Defining which processes are critical to a run

When DAQInterface is in the running state and an artdaq process either dies or enters the Error state, experiments may or may not want the run to end automatically given the circumstances. DAQInterface has a default set of rules for when a process death or Error should end the run, which can be overridden (how to override is described below). This default set of rules is:

  • BoardReaders: any BoardReader failure ends the run
  • EventBuilders: if we're using a RoutingMaster, then we just need at least one EventBuilder. If we're not, then any EventBuilder failure ends the run
  • DataLoggers: any DataLogger failure will end the run
  • Dispatchers: Dispatcher failure does not end the run
  • RoutingMaster: RoutingMaster failure does not end the run

To override these rules - e.g., if you have a BoardReader which doesn't send fragments so you can afford to lose it, or because online monitoring is considered sufficiently mission-critical that you don't want to lose any Dispatchers - then you can create a file made up of a set of rows of three values each. An example of this comes in the DAQInterface package; relative to the package's base directory it's in docs/process_requirements_list_example:

# This is an example of the rules an experiment can use to determine
# when a run should end. Here, "fail" should be understood to either
# mean that the process dies or that it responds with Error when
# queried by DAQInterface.

component.*    1.0 1   # Need at least one ToySimulator boardreader, and none of them can fail
EventBuilder.* 1.0 1   # Need at least one eventbuilder, and none of them can fail
DataLogger.*   1.0 0   # If the run has any dataloggers, none of them can fail
Dispatcher.*   0.0 0   # If the run has any dispatchers, any can fail
RoutingMaster.* 1.0 0  # If the run has any routingmasters, none of them can fail

If an artdaq process fails during a run, before trying to apply its default rules as to whether to end the run as a result of the failure, DAQInterface will first go through the rows of a file such as the one above. For each row, it will see if the failed process's label matches the regular expression which composes the first value in the row. If it does, then it will interpret the second value to mean "at least this fraction of the original artdaq processes at the start of the run whose labels match this regular expression still need to be OK for the run to not be ended". It will interpret the third value to mean "There have to be at least this many artdaq processes whose labels match this regular expression to still be OK for this run not to be ended". The comments in the example file above should help illuminate these rules in plain English. If an artdaq process fails and its label doesn't match any of the regular expressions in the file, then DAQInterface will revert to using its default set of rules.

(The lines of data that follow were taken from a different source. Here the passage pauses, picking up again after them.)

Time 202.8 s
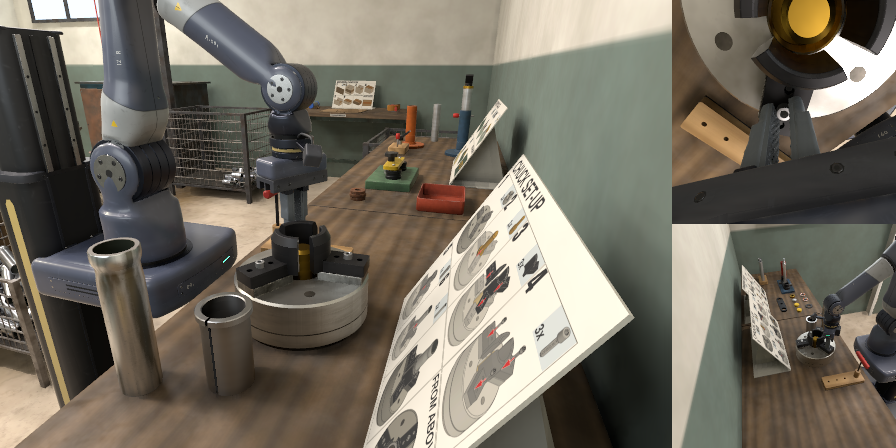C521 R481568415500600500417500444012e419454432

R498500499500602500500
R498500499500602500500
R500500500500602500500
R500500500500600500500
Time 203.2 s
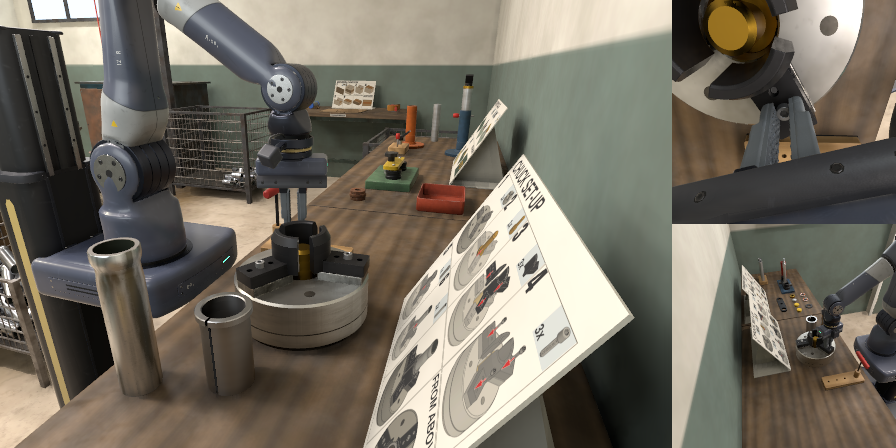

If you create a file such as this, you'll need to tell DAQInterface where to find it. The way to do this is, before launching DAQInterface, to set the environment variable DAQINTERFACE_PROCESS_REQUIREMENTS_LIST to the name of a file which contains a set of rules akin to the ones just described. If you do this, it's a good idea to set this environment variable in the user-defined file which gets sourced when you set up the environment, referred to by $DAQINTERFACE_USER_SOURCEFILE, so that you don't need to remember to set DAQINTERFACE_PROCESS_REQUIREMENTS_LIST to the name of your file every time you want to launch DAQInterface.